At 10k memories, Memgraph search latency increases modestly. At 100k memories, expect P50 to reach 10–20 ms for the vector search component. Memgraph is designed for millions of nodes.

Factors that increase recall latency#

Slow hardware running Ollama (no GPU, older CPU)
Network round-trip to remote Memgraph instance
Large collections (>100k memories) without index tuning
High entity fanout (nodes with many relationships) during graph traversal
High token budgets that require processing many candidates

Capture Latency#

Capture involves Anthropic API calls for memory extraction, entity extraction, and fact extraction.

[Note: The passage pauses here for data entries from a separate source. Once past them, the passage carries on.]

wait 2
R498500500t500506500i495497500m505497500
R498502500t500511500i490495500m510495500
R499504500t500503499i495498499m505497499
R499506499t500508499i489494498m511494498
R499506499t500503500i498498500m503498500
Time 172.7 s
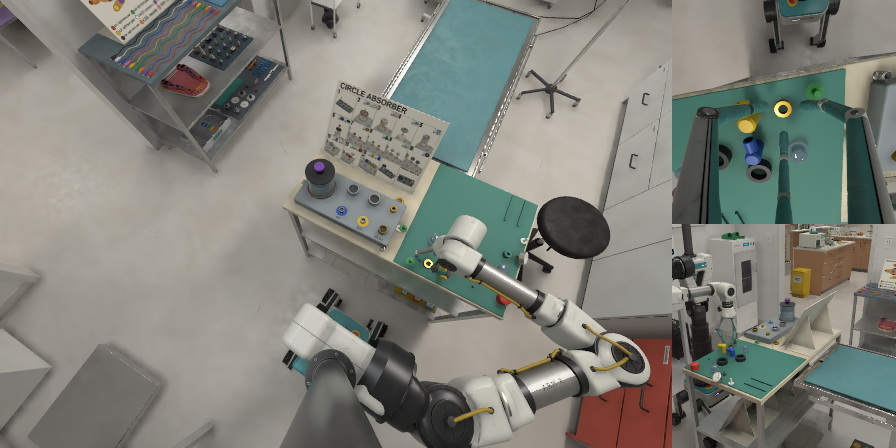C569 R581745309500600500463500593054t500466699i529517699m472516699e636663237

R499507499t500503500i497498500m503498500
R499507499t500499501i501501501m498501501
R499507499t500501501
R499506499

The LLM call dominates the latency.

| Component | P50 estimate | P99 estimate | Notes | |---|---|---|---| | Claude Haiku memory extraction | 400–800 ms | 1.5–3 s | Anthropic API; varies with input length | | Claude Haiku entity extraction | 200–400 ms | 800 ms–1.5 s | Separate call; smaller prompt | | Claude Haiku fact extraction | 200–400 ms | 800 ms–1.5 s | Separate call; smaller prompt | | Embedding extracted memories | 15–30 ms each | 80–150 ms each | One call per extracted memory | | Dedup check (Memgraph) | 3–8 ms per memory | 20 ms per memory | Vector search | | Upsert (Memgraph) | 2–5 ms per memory | 15 ms per memory | Bolt write | | Total capture (2–3 memories extracted) | 900 ms – 2 s | 4–7 s | |

Capture runs in the post-turn hook so it does not block the user from seeing Claude's response.

Embedding Throughput#

For bulk indexing (cortex index), the bottleneck is Ollama embedding throughput.

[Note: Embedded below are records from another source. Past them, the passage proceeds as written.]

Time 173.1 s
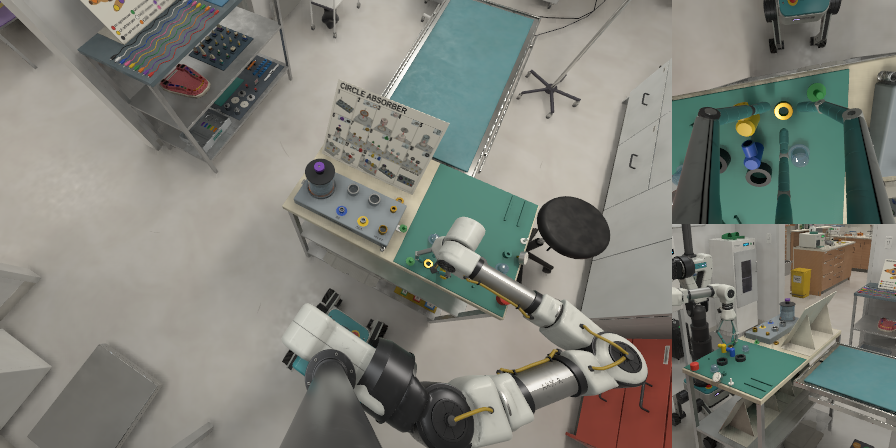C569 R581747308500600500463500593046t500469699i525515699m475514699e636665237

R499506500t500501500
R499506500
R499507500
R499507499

| Scenario | Throughput | |---|---| | Ollama on CPU (4-core) | ~20–40 chunks/second | | Ollama on CPU (8-core) | ~40–80 chunks/second | | Ollama on GPU (consumer) | ~200–500 chunks/second |

A memory directory with 100 markdown files and ~2000 chunks would take:

CPU (4-core): ~50–100 seconds
GPU: ~5–10 seconds

Dedup Performance#

Deduplication uses cosine similarity at a threshold of 0.92.

| Collection size | FindDuplicates latency (P50) | |---|---| | 1k memories | <3 ms | | 10k memories | 4–8 ms | | 100k memories | 10–20 ms |

False positive rate at 0.92 threshold is low for distinct memories. Near-paraphrases of the same concept will typically exceed the threshold and be correctly deduplicated.

Memory Store Size#

Approximate storage per memory (Memgraph in-memory + snapshot):

| Component | Size | |---|---| | Vector (768 float32 dimensions) | 3 KB | | Memory node + payload (metadata) | 0.5–2 KB | | Entity nodes + relationship edges (avg per memory) | 1–3 KB | | Total per memory | ~5–8 KB |

| Collection size | Approximate memory usage | |---|---| | 1k memories | ~8 MB | | 10k memories | ~80 MB | | 100k memories | ~800 MB | | 1M memories | ~8 GB |

Memgraph stores the full graph in RAM for fast access. For large collections, use Memgraph's on-disk storage mode to reduce RAM requirements.

What Affects Throughput#

Increases throughput:

Running Ollama with GPU acceleration
Co-locating all services (Memgraph + Ollama + cortex on same machine)
Batching index operations rather than calling store one at a time
Tuning Memgraph's vector index parameters for better recall at scale

Decreases throughput:

Remote Memgraph or Ollama over WAN
Very long memory content (>1000 tokens per memory)
High dedup_threshold causing more candidate comparisons
High entity fanout graphs (many relationships per entity)
Enabling --summarize in cortex index (adds one Haiku call per section)

Hook Overhead#

The pre-turn hook adds ~25–50 ms (P50) to each conversation turn when all services are local. This is imperceptible in interactive use.

The post-turn hook runs asynchronously in the hook pipeline and does not block Claude's response delivery to the user.

Reliability#

Both hooks exit with code 0 even on failure, so service downtime does not break Claude. When Memgraph or Ollama is unavailable:

Pre-turn hook: returns empty context in <1 ms (immediate fallback)
Post-turn hook: logs a warning and returns {"stored": false} in <1 ms

Normal hook operation (all services healthy) never times out before 30 seconds, at which point the hook returns a graceful fallback.